Mechanistic Insights into Ion Transport in Polymerized Ionic Liquids

Polymerized ionic liquids (polyILs) continue to be of great interest as electrolytes in energy conversion and storage devices. However, challenges in enhancing the ionic conductivity to ~10 -3 S/cm still hinder the application of these materials. Therefore, it is urgent to improve the conductivity in these electrolytes, which strongly relies on advances in molecular-level understanding of ion transport mechanisms governing charge transport. To this end, ionic correlations and the mechanisms of ion transport in the polyILs and their corresponding ILs have been systematically studied by altering the molecular chemistry of the cation and the anion using classical molecular dynamics simulations.

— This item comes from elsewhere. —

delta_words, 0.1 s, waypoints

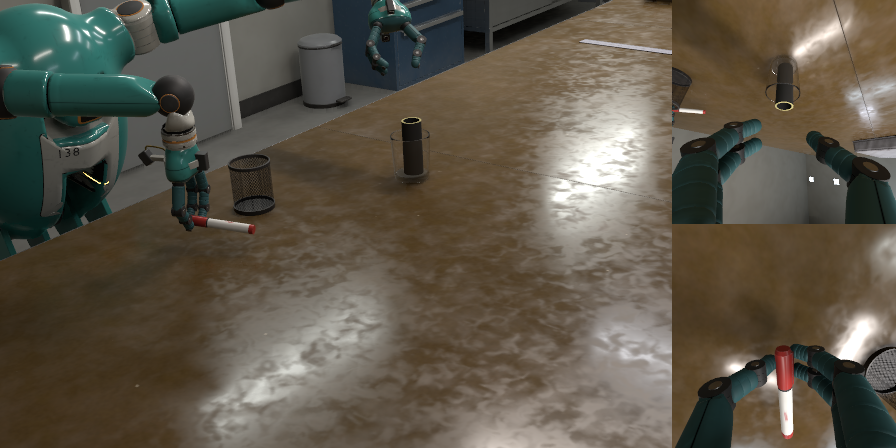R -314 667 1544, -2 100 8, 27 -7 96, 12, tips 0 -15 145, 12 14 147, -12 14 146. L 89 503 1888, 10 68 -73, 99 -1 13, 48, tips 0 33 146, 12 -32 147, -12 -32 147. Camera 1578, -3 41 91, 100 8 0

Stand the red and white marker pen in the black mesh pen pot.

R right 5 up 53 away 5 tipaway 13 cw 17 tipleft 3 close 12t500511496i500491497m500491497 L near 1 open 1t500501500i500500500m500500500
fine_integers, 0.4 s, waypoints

We first hypothesized that immobilization of one of the ions in the polymer may lead to a significant increase in negative correlations in the dynamics of the mobile ions. To verify this hypothesis, we used a polymethylmethacrylate (PMMA) based backbone with attached imidazolium cations and mobile anions, including TFSI − , PF 6 − , BF 4 − , and Br − . The increase in temperature enhances both intrachain and interchain ion hopping while reducing the rattling of mobile ions. The analysis of ionic correlations in both ILs and polyILs systems at various temperatures revealed that the inverse Heaven ratio was not temperature dependent in either of the systems. We further investigated the effect of side-chain flexibility of polyILs on ionic correlations by changing the side-chain length. The higher flexibility enhances local mobility of the imidazolium cations, leading to an increasing number of associating cations from more polymer chains to the anions. Another key factor in tuning ionic correlations in concentrated ionic systems is electrostatic interactions, whose role was investigated by changing the dielectric constant of the simulated systems. We believe these molecular-level insights will advance the rational design of novel polyILs for electrochemical applications.